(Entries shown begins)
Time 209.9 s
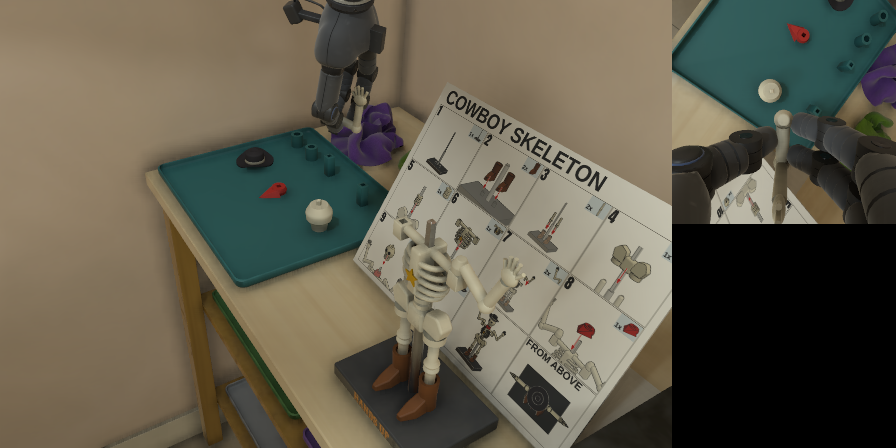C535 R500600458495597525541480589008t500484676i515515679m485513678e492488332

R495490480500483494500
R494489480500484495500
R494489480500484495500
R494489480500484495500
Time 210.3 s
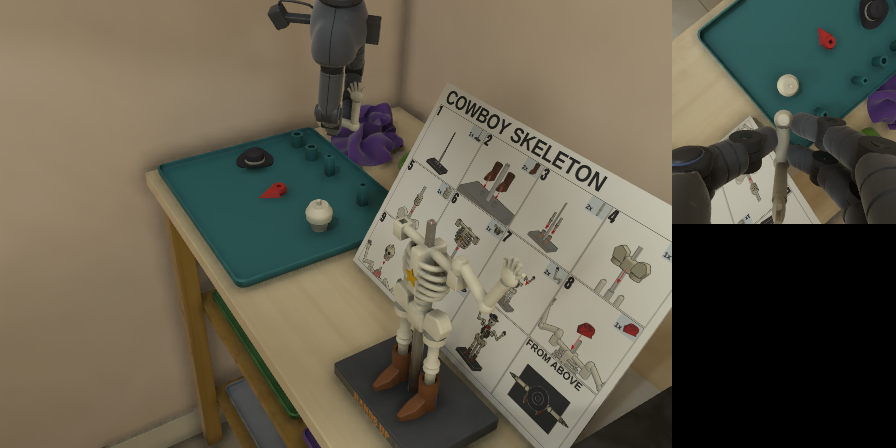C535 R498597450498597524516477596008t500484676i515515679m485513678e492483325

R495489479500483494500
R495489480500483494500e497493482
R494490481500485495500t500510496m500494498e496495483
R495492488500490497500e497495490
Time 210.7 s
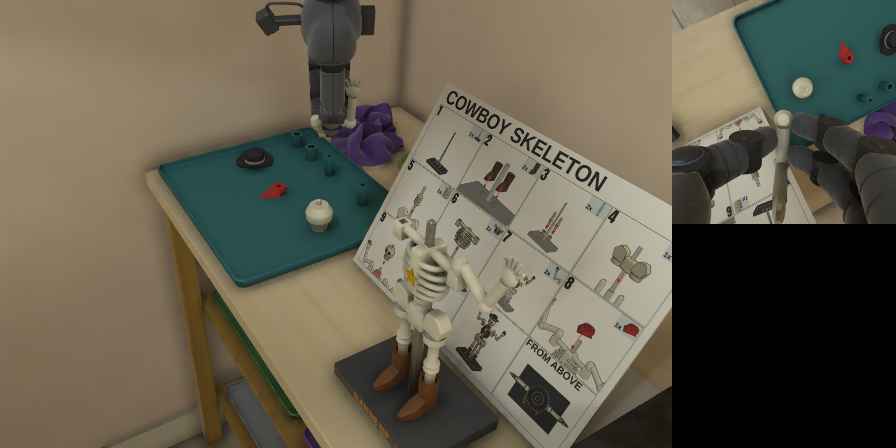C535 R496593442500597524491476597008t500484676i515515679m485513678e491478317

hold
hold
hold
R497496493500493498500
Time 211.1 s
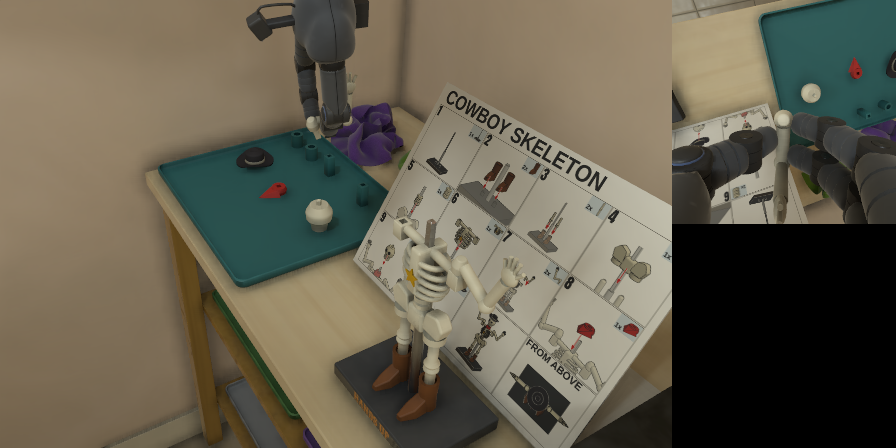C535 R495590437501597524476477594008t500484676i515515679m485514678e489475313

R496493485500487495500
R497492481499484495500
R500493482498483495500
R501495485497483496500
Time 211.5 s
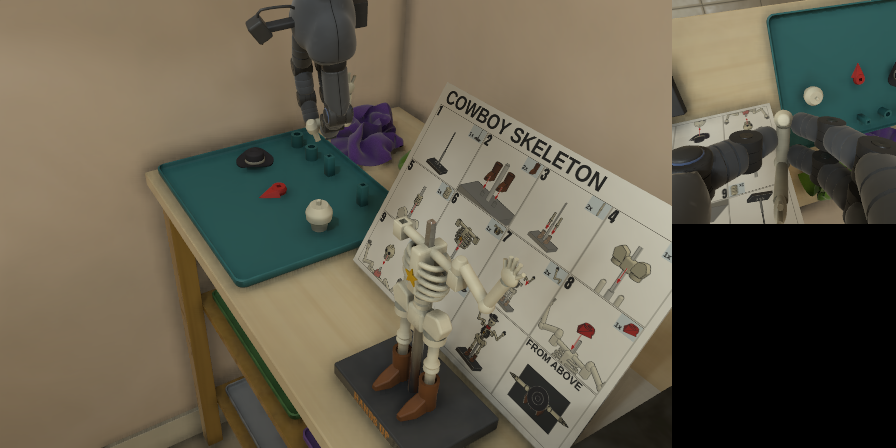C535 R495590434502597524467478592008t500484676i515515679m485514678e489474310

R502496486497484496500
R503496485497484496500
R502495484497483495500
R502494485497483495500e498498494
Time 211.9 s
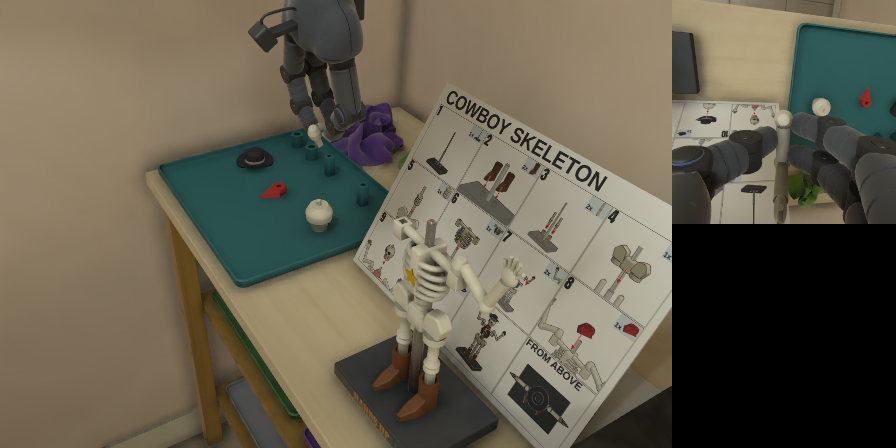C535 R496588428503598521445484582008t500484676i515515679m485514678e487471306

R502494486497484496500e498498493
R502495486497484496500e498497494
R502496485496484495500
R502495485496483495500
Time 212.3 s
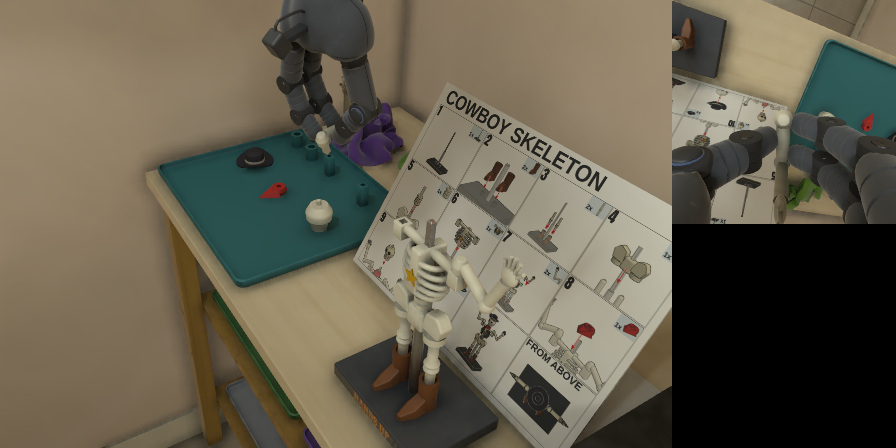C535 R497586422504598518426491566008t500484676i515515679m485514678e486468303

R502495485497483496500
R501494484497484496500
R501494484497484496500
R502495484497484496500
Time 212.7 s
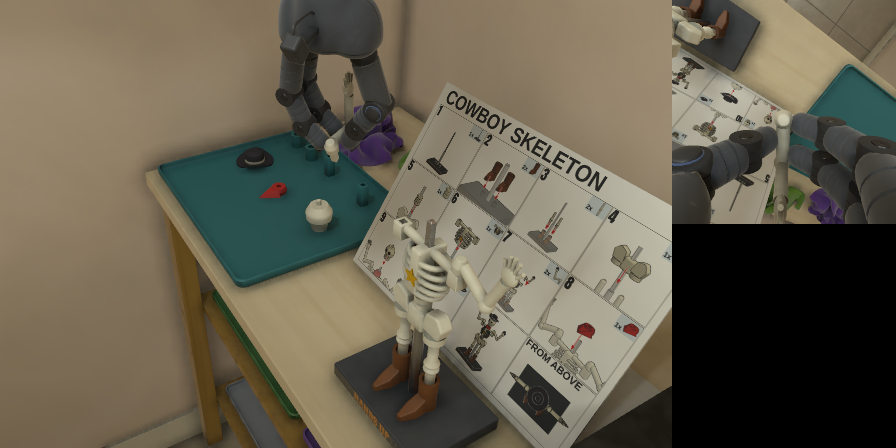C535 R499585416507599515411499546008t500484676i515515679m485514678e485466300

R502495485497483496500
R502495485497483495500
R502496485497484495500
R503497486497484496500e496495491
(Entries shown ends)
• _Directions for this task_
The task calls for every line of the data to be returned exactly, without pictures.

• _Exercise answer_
Time 209.9 s
C535 R500600458495597525541480589008t500484676i515515679m485513678e492488332

R495490480500483494500
R494489480500484495500
R494489480500484495500
R494489480500484495500
Time 210.3 s
C535 R498597450498597524516477596008t500484676i515515679m485513678e492483325

R495489479500483494500
R495489480500483494500e497493482
R494490481500485495500t500510496m500494498e496495483
R495492488500490497500e497495490
Time 210.7 s
C535 R496593442500597524491476597008t500484676i515515679m485513678e491478317

hold
hold
hold
R497496493500493498500
Time 211.1 s
C535 R495590437501597524476477594008t500484676i515515679m485514678e489475313

R496493485500487495500
R497492481499484495500
R500493482498483495500
R501495485497483496500
Time 211.5 s
C535 R495590434502597524467478592008t500484676i515515679m485514678e489474310

R502496486497484496500
R503496485497484496500
R502495484497483495500
R502494485497483495500e498498494
Time 211.9 s
C535 R496588428503598521445484582008t500484676i515515679m485514678e487471306

R502494486497484496500e498498493
R502495486497484496500e498497494
R502496485496484495500
R502495485496483495500
Time 212.3 s
C535 R497586422504598518426491566008t500484676i515515679m485514678e486468303

R502495485497483496500
R501494484497484496500
R501494484497484496500
R502495484497484496500
Time 212.7 s
C535 R499585416507599515411499546008t500484676i515515679m485514678e485466300

R502495485497483496500
R502495485497483495500
R502496485497484495500
R503497486497484496500e496495491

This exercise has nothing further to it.